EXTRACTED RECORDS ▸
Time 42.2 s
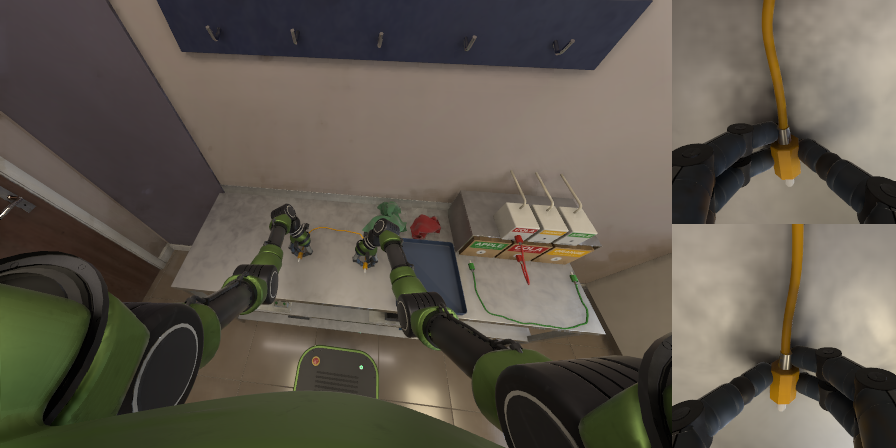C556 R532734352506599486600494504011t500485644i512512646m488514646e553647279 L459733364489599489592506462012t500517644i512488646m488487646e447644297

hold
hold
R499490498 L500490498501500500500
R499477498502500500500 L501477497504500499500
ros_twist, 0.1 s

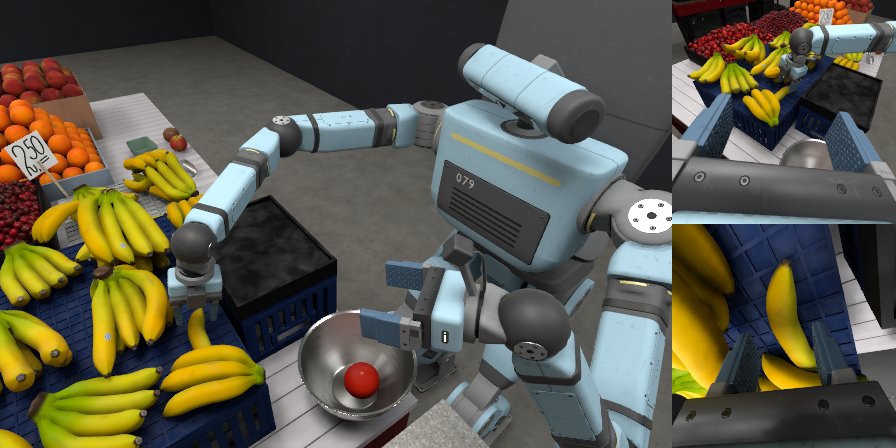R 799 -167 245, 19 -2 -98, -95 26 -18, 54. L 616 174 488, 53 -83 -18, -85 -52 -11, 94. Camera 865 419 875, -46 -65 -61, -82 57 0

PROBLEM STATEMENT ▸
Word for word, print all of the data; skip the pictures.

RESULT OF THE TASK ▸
Time 42.2 s
C556 R532734352506599486600494504011t500485644i512512646m488514646e553647279 L459733364489599489592506462012t500517644i512488646m488487646e447644297

hold
hold
R499490498 L500490498501500500500
R499477498502500500500 L501477497504500499500
ros_twist, 0.1 s

R 799 -167 245, 19 -2 -98, -95 26 -18, 54. L 616 174 488, 53 -83 -18, -85 -52 -11, 94. Camera 865 419 875, -46 -65 -61, -82 57 0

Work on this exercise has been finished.